Pamela Smart denied chance at freedom decades after killing
CONCORD, N.H. (AP) — Pamela Smart, a former high school employee convicted of recruiting her teenage lover to kill her husband, was denied a sentence reduction hearing Wednesday, more than 30 years after a sensational trial that inspired books and a Nicole Kidman movie.
Smart was 22 and working as a high school media coordinator when she began an affair with the 15-year-old student who shot and killed her husband, Gregory Smart, in 1990. Although she denied knowledge of the plot, she was convicted of conspiracy to commit murder and other crimes and sentenced to life without parole. The student, William Flynn, and three other teens cooperated with prosecutors, served shorter sentences and have been released.
Smart’s request was rejected in a 5-0 vote by a New Hampshire state council. It’s the third time Smart has asked the council for a hearing. Now 54, she has exhausted all of her judicial appeal options.
“I am absolutely convinced that there’s no evidence or argument” to grant a commutation request, councilor Janet Stevens said during a short discussion.
One thing that was different in this petition is that Smart apologized to her husband’s family for the first time.
“I offer no excuses for my actions and behavior,” she said in a recorded statement that was sent as a DVD to the attorney general’s office in December. “I’m to blame.”
“I regret that it took me so long to apologize to the Smart family, my own family, and everyone else. But I think that I wasn’t at a place where I was willing to own that or face that,” she said. “I was young and selfish and I wasn’t thinking about the consequences of what I was doing.”
In the state’s response, Jeffery Strelzin, associate attorney general, wrote that Smart has told a false narrative for over 30 years and just because she’s decided to change that now “does not mean that she has truly changed and fully acknowledged all the crimes she committed as an accomplice and conspirator in her husband’s murder, and the perpetrator of witness tampering.”
“Decades of lies cannot be undone in an instant by newfound claims of remorse and a vague acceptance of responsibility,” Strelzin, who opposed a sentence reduction, added.
A cousin of Gregory Smart said she is not sure what Pamela Smart is apologizing for.
“In her petition, she apologizes to those ‘impacted by (her) actions and misjudgment’ and admits that it took her decades to accept this responsibility,” Val Fryatt said. “She needs to define what those actions and misjudgment truly represent.

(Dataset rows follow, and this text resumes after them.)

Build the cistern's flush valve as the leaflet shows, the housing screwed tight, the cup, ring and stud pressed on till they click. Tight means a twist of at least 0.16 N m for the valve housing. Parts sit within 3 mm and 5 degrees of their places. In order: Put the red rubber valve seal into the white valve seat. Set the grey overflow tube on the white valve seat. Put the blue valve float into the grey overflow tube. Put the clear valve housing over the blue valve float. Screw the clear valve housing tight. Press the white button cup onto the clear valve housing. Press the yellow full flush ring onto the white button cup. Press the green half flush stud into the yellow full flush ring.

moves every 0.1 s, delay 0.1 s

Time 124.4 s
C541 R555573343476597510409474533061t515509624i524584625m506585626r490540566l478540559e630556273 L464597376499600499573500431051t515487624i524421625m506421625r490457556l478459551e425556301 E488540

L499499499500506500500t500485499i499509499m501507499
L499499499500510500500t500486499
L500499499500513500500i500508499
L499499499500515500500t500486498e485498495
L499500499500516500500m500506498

When she is ready to apologize and truly admit to the crimes she committed, our ears are wide open.”
Eleanor Pam, a spokesperson for Smart, called the council’s decision “disappointing” and said the evidence presented on Smart’s behalf was “overwhelming, and any fair reading of it by fair-minded persons should have resulted in a hearing.”

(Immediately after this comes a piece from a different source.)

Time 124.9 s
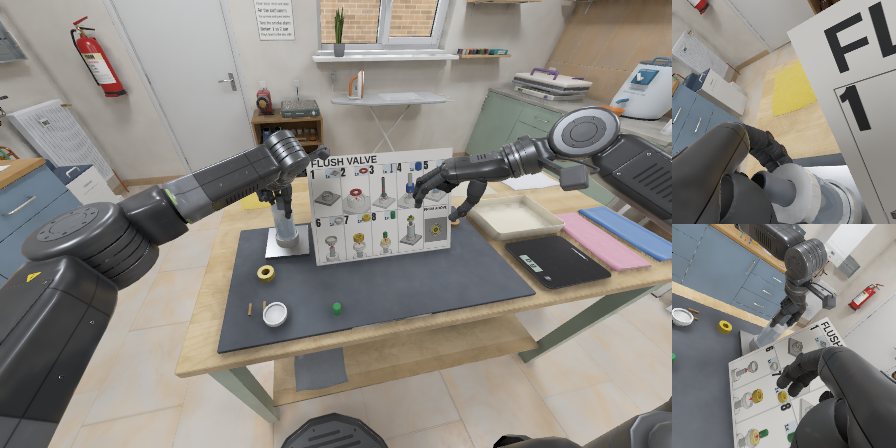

Smart submitted her petition in 2021. She can try every two years.
The trial was a media circus and one of the first high-profile cases about a sexual affair between a school staff member and a student. Joyce Maynard wrote “To Die For” in 1992, drawing from the Smart case. That inspired a 1995 film of the same name, starring Nicole Kidman and Joaquin Phoenix.
Flynn testified that Smart told him she needed her husband killed because she feared she would lose everything if they divorced. He said she threatened to break up with him if he didn’t kill Gregory Smart.
In addition to earning two master’s degrees in a Bedford Hills, New York, prison, Smart has tutored fellow inmates, has been ordained as a minister and is part of an inmate liaison committee. Many letters of support from inmates, supervisors and others were included in her application.
Besides saying that she is remorseful and has been rehabilitated, Smart’s appeal noted pardons granted to three other women in New Hampshire in murder cases. But the state countered that the cases involved less serious second-degree murder charges and the other women did not entice a juvenile to commit murder.